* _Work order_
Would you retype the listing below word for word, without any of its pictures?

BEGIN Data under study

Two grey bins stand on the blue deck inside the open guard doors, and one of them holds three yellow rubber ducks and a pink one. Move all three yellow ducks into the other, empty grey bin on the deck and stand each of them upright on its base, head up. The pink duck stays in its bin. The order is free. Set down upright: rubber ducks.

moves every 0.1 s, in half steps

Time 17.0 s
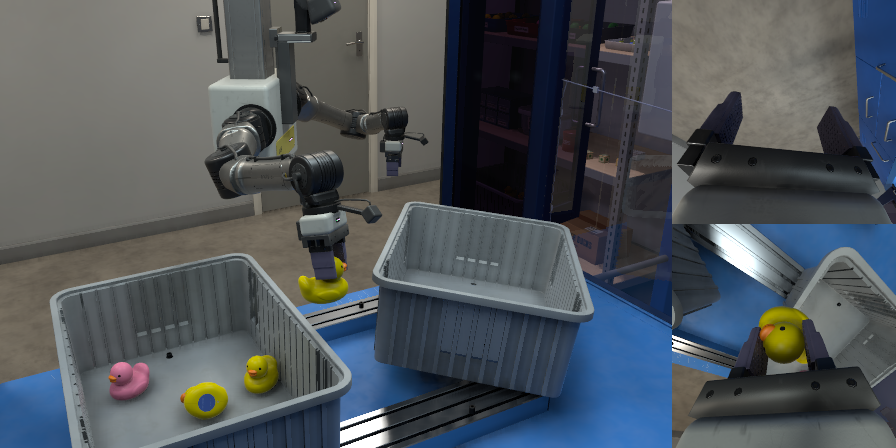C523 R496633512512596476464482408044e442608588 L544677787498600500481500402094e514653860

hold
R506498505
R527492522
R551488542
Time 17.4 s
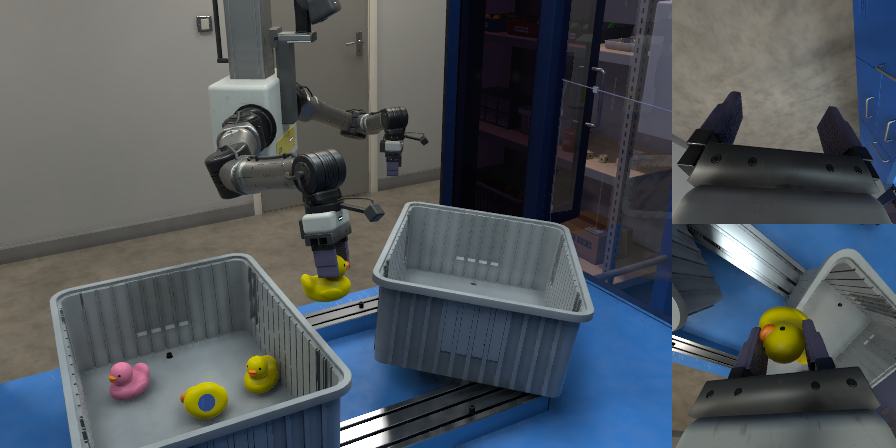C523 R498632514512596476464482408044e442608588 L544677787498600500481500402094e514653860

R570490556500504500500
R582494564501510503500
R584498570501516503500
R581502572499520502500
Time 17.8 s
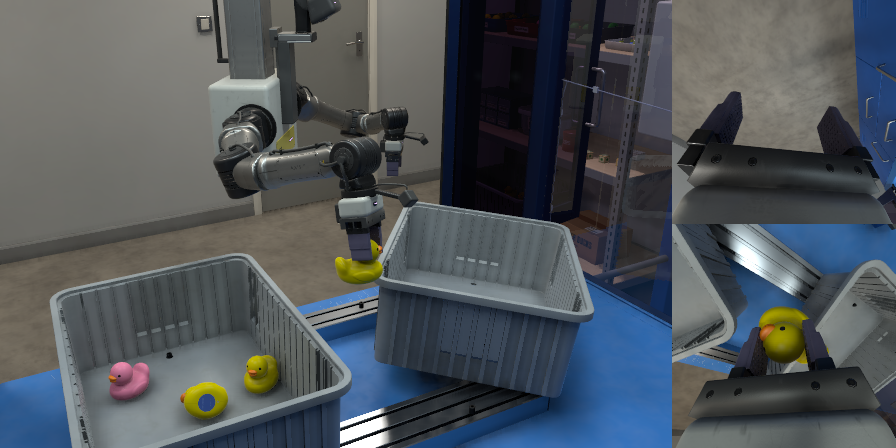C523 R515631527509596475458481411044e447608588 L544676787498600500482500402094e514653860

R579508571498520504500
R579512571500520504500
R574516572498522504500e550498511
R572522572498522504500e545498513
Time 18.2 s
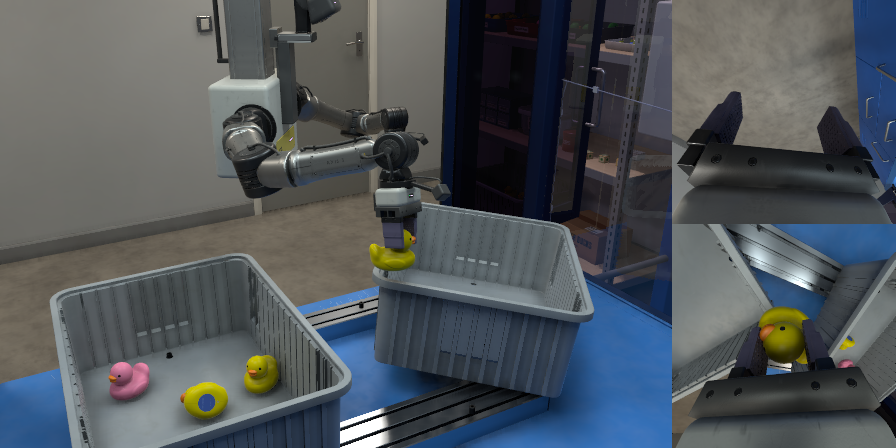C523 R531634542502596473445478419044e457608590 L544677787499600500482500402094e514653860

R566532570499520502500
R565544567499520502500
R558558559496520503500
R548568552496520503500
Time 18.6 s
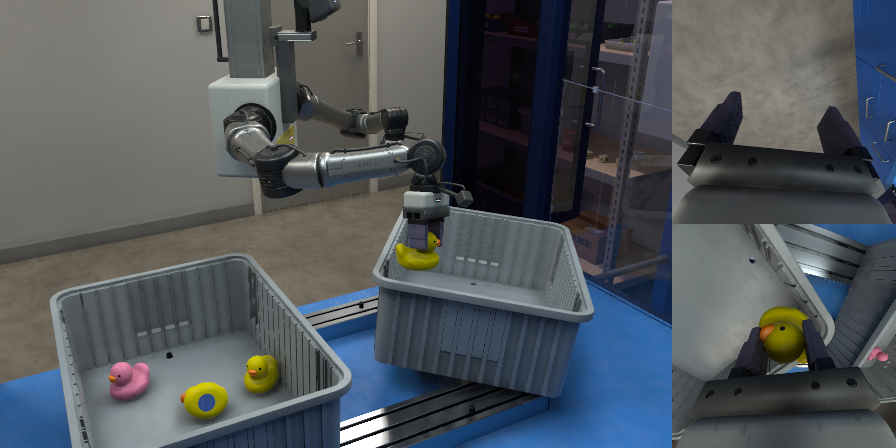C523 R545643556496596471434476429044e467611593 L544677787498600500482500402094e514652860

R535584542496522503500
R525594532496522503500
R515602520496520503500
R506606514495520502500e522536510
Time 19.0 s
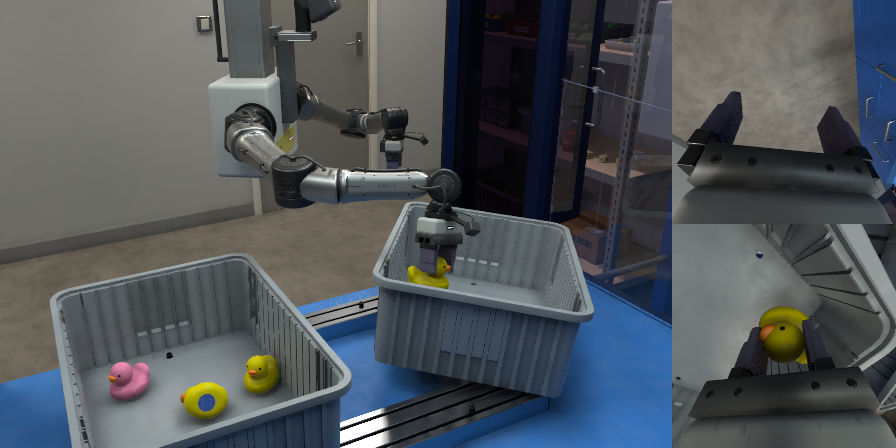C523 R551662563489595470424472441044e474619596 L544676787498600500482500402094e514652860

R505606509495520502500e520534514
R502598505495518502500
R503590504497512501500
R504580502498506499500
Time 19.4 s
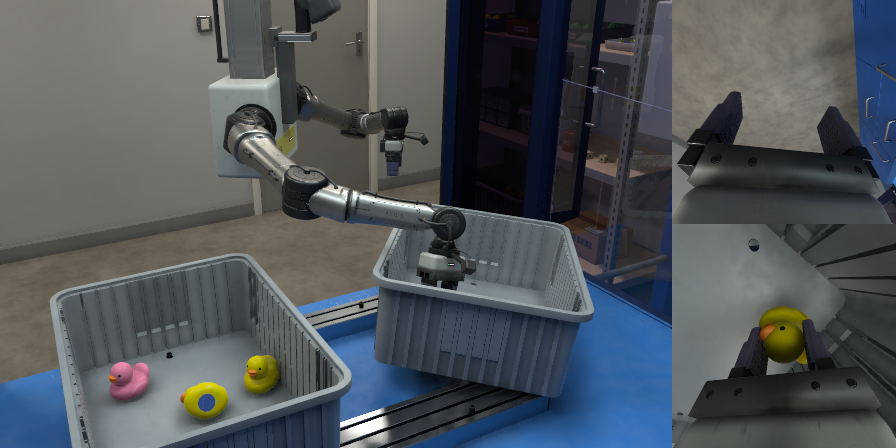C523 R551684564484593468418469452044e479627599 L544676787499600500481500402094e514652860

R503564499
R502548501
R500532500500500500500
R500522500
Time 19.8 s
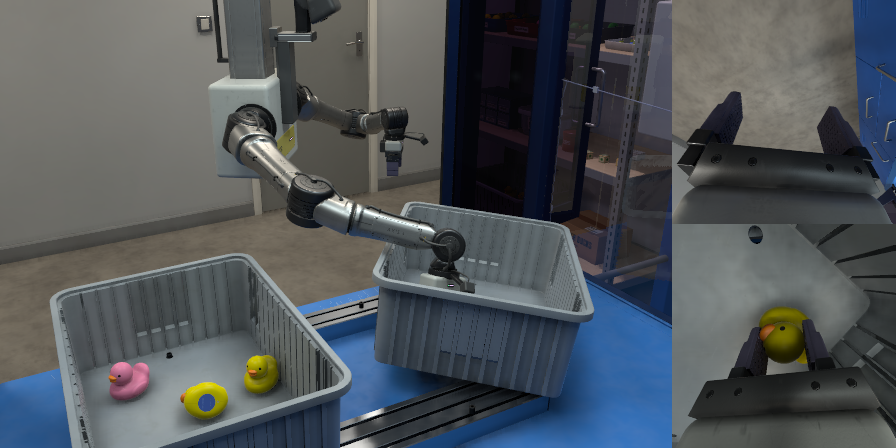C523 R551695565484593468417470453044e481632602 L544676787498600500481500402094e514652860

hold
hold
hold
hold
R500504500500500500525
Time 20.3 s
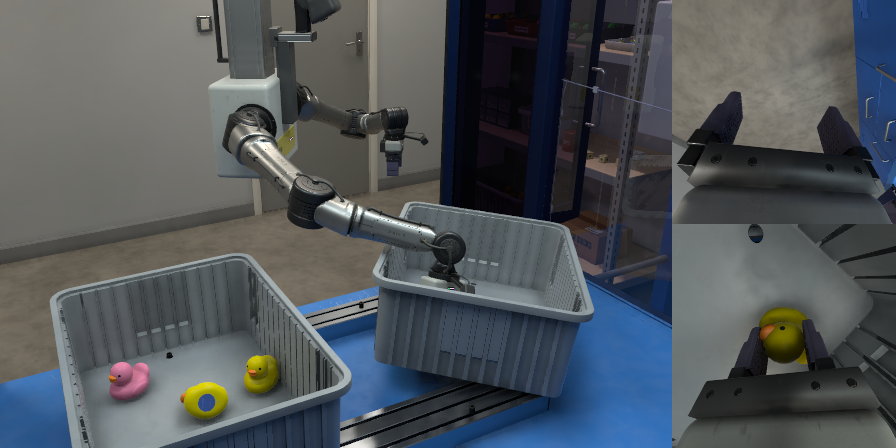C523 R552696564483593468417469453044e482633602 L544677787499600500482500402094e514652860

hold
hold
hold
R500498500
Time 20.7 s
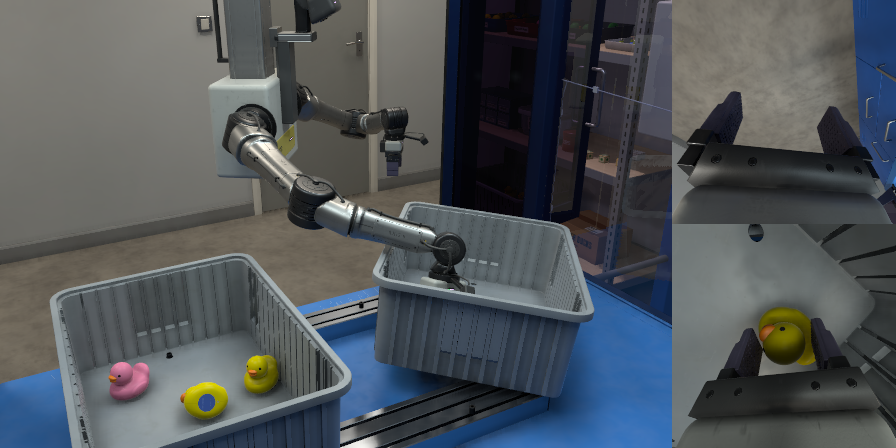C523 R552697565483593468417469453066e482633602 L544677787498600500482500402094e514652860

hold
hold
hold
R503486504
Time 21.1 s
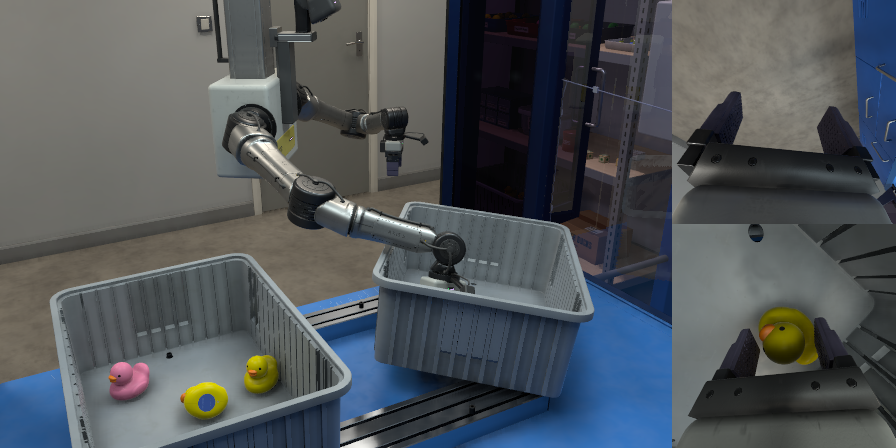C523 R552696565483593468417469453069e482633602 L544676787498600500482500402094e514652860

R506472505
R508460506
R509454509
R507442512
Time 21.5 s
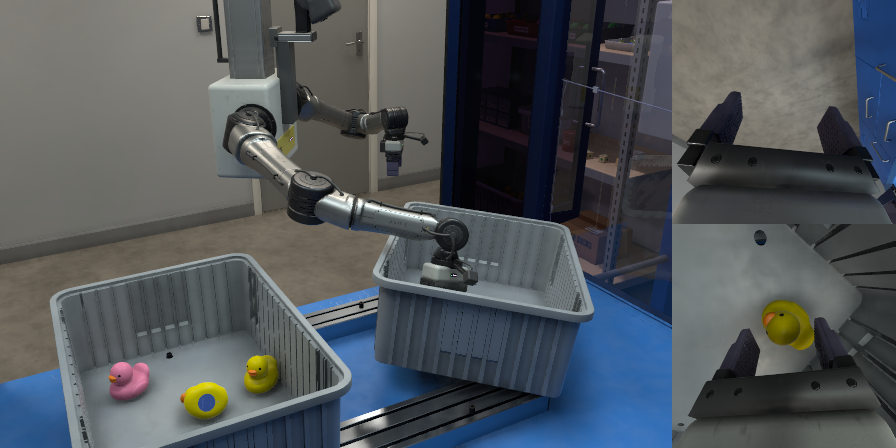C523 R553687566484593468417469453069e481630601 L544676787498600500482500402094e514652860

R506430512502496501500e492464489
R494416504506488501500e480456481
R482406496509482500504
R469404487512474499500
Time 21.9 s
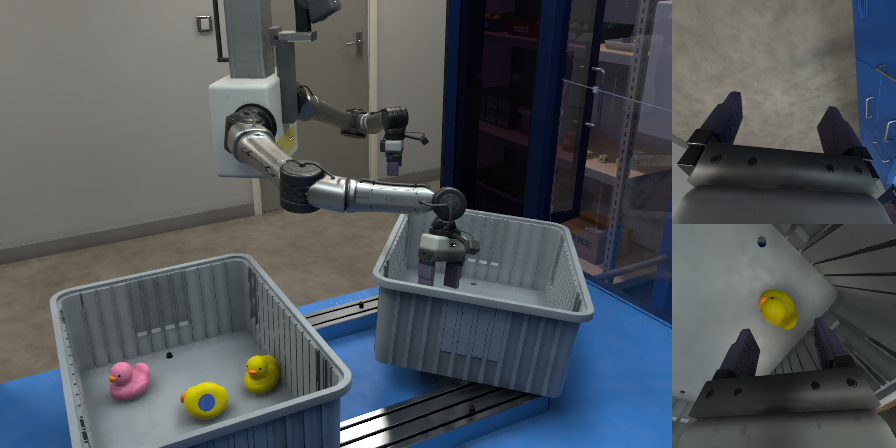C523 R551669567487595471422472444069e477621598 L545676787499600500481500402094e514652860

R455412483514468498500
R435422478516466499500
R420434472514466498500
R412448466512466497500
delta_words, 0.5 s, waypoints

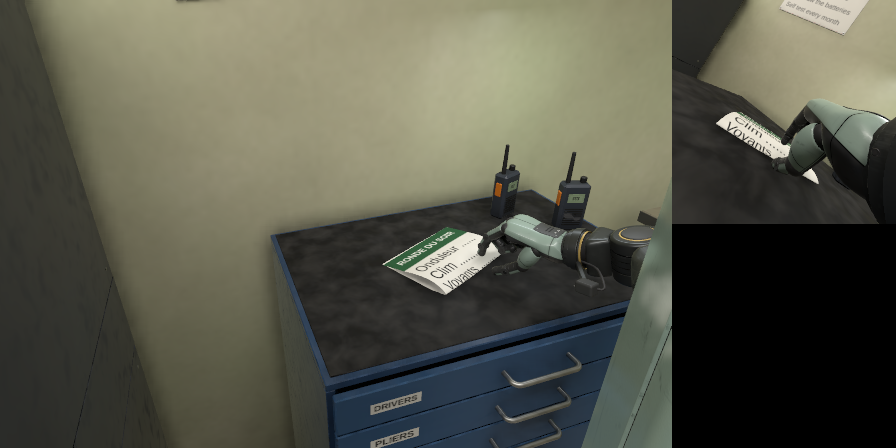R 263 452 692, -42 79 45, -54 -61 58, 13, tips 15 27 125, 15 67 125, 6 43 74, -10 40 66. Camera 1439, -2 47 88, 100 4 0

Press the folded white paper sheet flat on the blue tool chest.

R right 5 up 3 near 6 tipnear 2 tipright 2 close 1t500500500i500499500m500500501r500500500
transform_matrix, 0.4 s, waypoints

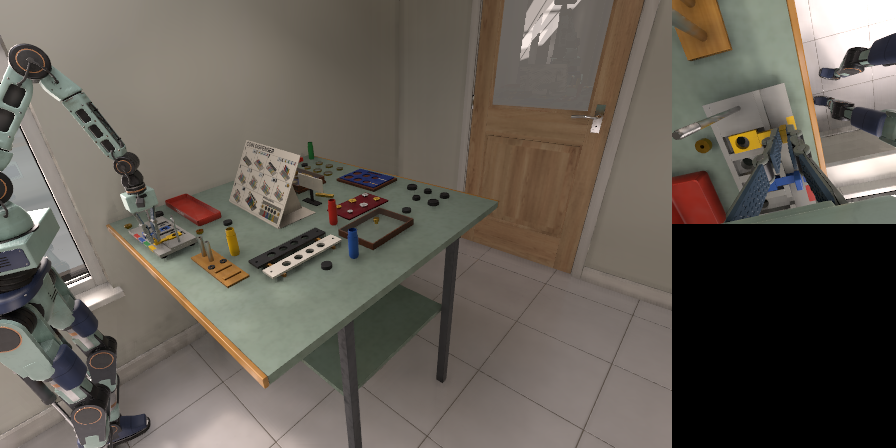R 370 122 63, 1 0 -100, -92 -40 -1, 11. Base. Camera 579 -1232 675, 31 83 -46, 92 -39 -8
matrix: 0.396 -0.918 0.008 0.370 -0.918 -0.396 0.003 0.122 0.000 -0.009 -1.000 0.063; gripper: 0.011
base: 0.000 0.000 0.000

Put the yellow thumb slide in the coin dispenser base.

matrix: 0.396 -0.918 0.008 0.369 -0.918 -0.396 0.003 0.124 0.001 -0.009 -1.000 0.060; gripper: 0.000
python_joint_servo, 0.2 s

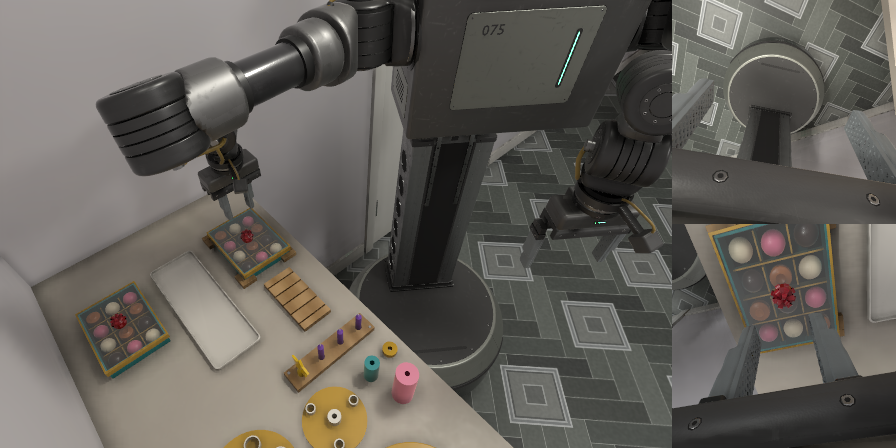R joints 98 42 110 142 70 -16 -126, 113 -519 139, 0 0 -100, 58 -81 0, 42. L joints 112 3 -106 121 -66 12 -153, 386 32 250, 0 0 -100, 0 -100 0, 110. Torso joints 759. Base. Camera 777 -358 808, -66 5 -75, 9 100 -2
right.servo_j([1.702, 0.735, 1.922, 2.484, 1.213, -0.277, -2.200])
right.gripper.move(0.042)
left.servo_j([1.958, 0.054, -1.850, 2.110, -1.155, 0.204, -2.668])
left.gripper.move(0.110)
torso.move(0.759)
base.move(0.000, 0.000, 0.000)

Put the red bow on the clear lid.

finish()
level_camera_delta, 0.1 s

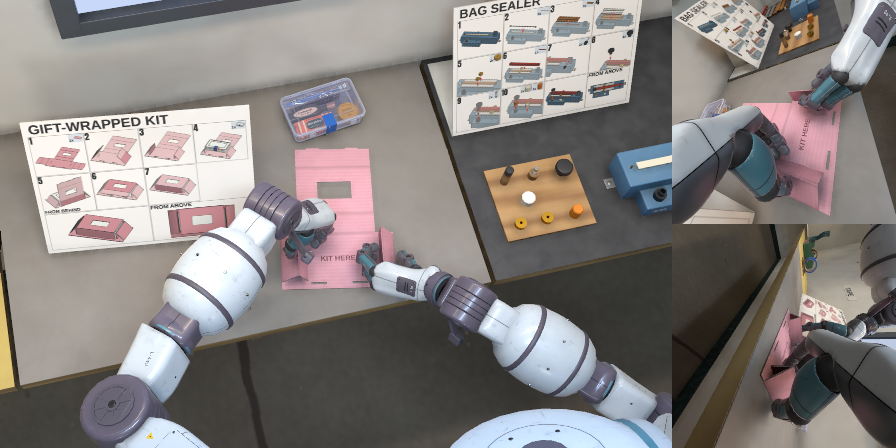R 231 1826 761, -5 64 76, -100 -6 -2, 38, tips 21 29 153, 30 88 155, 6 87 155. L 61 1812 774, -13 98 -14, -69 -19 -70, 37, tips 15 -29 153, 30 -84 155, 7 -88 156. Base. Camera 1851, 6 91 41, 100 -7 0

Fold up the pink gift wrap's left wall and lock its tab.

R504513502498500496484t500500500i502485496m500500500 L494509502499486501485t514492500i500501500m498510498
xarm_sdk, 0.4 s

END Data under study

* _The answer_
Two grey bins stand on the blue deck inside the open guard doors, and one of them holds three yellow rubber ducks and a pink one. Move all three yellow ducks into the other, empty grey bin on the deck and stand each of them upright on its base, head up. The pink duck stays in its bin. The order is free. Set down upright: rubber ducks.

moves every 0.1 s, in half steps

Time 17.0 s
C523 R496633512512596476464482408044e442608588 L544677787498600500481500402094e514653860

hold
R506498505
R527492522
R551488542
Time 17.4 s
C523 R498632514512596476464482408044e442608588 L544677787498600500481500402094e514653860

R570490556500504500500
R582494564501510503500
R584498570501516503500
R581502572499520502500
Time 17.8 s
C523 R515631527509596475458481411044e447608588 L544676787498600500482500402094e514653860

R579508571498520504500
R579512571500520504500
R574516572498522504500e550498511
R572522572498522504500e545498513
Time 18.2 s
C523 R531634542502596473445478419044e457608590 L544677787499600500482500402094e514653860

R566532570499520502500
R565544567499520502500
R558558559496520503500
R548568552496520503500
Time 18.6 s
C523 R545643556496596471434476429044e467611593 L544677787498600500482500402094e514652860

R535584542496522503500
R525594532496522503500
R515602520496520503500
R506606514495520502500e522536510
Time 19.0 s
C523 R551662563489595470424472441044e474619596 L544676787498600500482500402094e514652860

R505606509495520502500e520534514
R502598505495518502500
R503590504497512501500
R504580502498506499500
Time 19.4 s
C523 R551684564484593468418469452044e479627599 L544676787499600500481500402094e514652860

R503564499
R502548501
R500532500500500500500
R500522500
Time 19.8 s
C523 R551695565484593468417470453044e481632602 L544676787498600500481500402094e514652860

hold
hold
hold
hold
R500504500500500500525
Time 20.3 s
C523 R552696564483593468417469453044e482633602 L544677787499600500482500402094e514652860

hold
hold
hold
R500498500
Time 20.7 s
C523 R552697565483593468417469453066e482633602 L544677787498600500482500402094e514652860

hold
hold
hold
R503486504
Time 21.1 s
C523 R552696565483593468417469453069e482633602 L544676787498600500482500402094e514652860

R506472505
R508460506
R509454509
R507442512
Time 21.5 s
C523 R553687566484593468417469453069e481630601 L544676787498600500482500402094e514652860

R506430512502496501500e492464489
R494416504506488501500e480456481
R482406496509482500504
R469404487512474499500
Time 21.9 s
C523 R551669567487595471422472444069e477621598 L545676787499600500481500402094e514652860

R455412483514468498500
R435422478516466499500
R420434472514466498500
R412448466512466497500
delta_words, 0.5 s, waypoints

R 263 452 692, -42 79 45, -54 -61 58, 13, tips 15 27 125, 15 67 125, 6 43 74, -10 40 66. Camera 1439, -2 47 88, 100 4 0

Press the folded white paper sheet flat on the blue tool chest.

R right 5 up 3 near 6 tipnear 2 tipright 2 close 1t500500500i500499500m500500501r500500500
transform_matrix, 0.4 s, waypoints

R 370 122 63, 1 0 -100, -92 -40 -1, 11. Base. Camera 579 -1232 675, 31 83 -46, 92 -39 -8
matrix: 0.396 -0.918 0.008 0.370 -0.918 -0.396 0.003 0.122 0.000 -0.009 -1.000 0.063; gripper: 0.011
base: 0.000 0.000 0.000

Put the yellow thumb slide in the coin dispenser base.

matrix: 0.396 -0.918 0.008 0.369 -0.918 -0.396 0.003 0.124 0.001 -0.009 -1.000 0.060; gripper: 0.000
python_joint_servo, 0.2 s

R joints 98 42 110 142 70 -16 -126, 113 -519 139, 0 0 -100, 58 -81 0, 42. L joints 112 3 -106 121 -66 12 -153, 386 32 250, 0 0 -100, 0 -100 0, 110. Torso joints 759. Base. Camera 777 -358 808, -66 5 -75, 9 100 -2
right.servo_j([1.702, 0.735, 1.922, 2.484, 1.213, -0.277, -2.200])
right.gripper.move(0.042)
left.servo_j([1.958, 0.054, -1.850, 2.110, -1.155, 0.204, -2.668])
left.gripper.move(0.110)
torso.move(0.759)
base.move(0.000, 0.000, 0.000)

Put the red bow on the clear lid.

finish()
level_camera_delta, 0.1 s

R 231 1826 761, -5 64 76, -100 -6 -2, 38, tips 21 29 153, 30 88 155, 6 87 155. L 61 1812 774, -13 98 -14, -69 -19 -70, 37, tips 15 -29 153, 30 -84 155, 7 -88 156. Base. Camera 1851, 6 91 41, 100 -7 0

Fold up the pink gift wrap's left wall and lock its tab.

R504513502498500496484t500500500i502485496m500500500 L494509502499486501485t514492500i500501500m498510498
xarm_sdk, 0.4 s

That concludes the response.